I looked down at little Dennis Junior who was sleeping
peacefully and quietly chunnering about how hard it was to accurately
catalogue the output of all the channels aimed at children because (a)
there were so many of them, (b) their programmes were so repetitive that
it was difficult to distinguish between them, (c) he was regularly
interrupted owing to his presently poor bowel control and (d) he couldn’t
write yet. Could it really be a whole year since I stood in that hospital
and was handed a rather mucky object and told I had become a parent?
"Oooh – is that a baby?" asked a passing woman.
"Yes" I replied.
"Oooh – I love babies. Can I look at the beautiful
little thing?" she cooed.
"Yes" I repeated.
"Aren’t you the most lovely little creature?" she
simpered as I handed little Dennis Junior over to her care.
"Yes you are – yes you are" she prattled as she got a
firm grip. "Yes you… urgh. Um… oh… right… here you are" and she all but
tossed him back to me.
"Is there a problem, madam?" I asked.
"I… need… a… drink…" she stammered.
I didn’t take offence when she insulted my child. Nor
did I take offence when she downed four large whiskeys in an effort to,
and I’m quoting, ‘get over the shock’. But I did consider it the height of
bad manners when she returned half an hour later with a priest and enough
salt to draw what she called a ‘protection circle’ around my son and I.
People can be so rude, especially when they are maggot-ridden peasants
like her.
"What’s that you’re holding?" asked Ian Devine upon his
return from the facilities (he’d decided not to visit Mr Wetfinger as the
rolling news channel suggested a heavy police presence in the area and he
wasn’t entirely convinced that proof of innocence would be enough to keep
him out of gaol). "Is it a pie? Have you snuck out to buy me an extra big
pie in luxury cotton-wool mix wrapping? It is isn’t it? It’s a luxury pie
for your very closest colleague."
"It is my son."
"Oh Dennis Brent – you are too kind. But when did you
take holy orders?"
"I mean that the object I’m holding is my son – little
Dennis Junior."
"Oh" he said, deflating in all but size.
"Nurse Simian dropped him off on the way to a tarot
card reading and I’ve got to look after him."
"It looks rather easy" he said. "All it does is sleep
and chunner. Did I just hear the word ‘Nickelodeon’?"
"You did."
"He’s very advanced for his age."
"He is."
"Is that Uncle Ian Devine?" came a voice from the
bundle of swaddling clothes.
"Yes, Dennis Brent Junior, it is I - Uncle Ian Devine."
"I was extremely disappointed to read that you had been
taken in by an obviously false "Peter Davison" hoax. And to drag my
father’s name in to it was reprehensible."

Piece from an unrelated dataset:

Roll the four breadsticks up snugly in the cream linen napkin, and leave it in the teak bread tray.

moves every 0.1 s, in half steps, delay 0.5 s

"You read fascinating telehistorical forums?" gasped
Ian Devine.
"Only when I have nothing better to do. I find most of
them so terribly childish and then when I try to explain this to mother
she laughs and says something about it being ‘terribly ironic’. I think
she drinks heavily. It is literally the only explanation."
"Anyway, Dennis Brent agreed with me that the Peter
Davison fact – not rumour, fact – was worth revealing to the proles.
Although we did it in a subtle manner and I very much doubt that anyone
beyond this small table picked up on the hints and clues."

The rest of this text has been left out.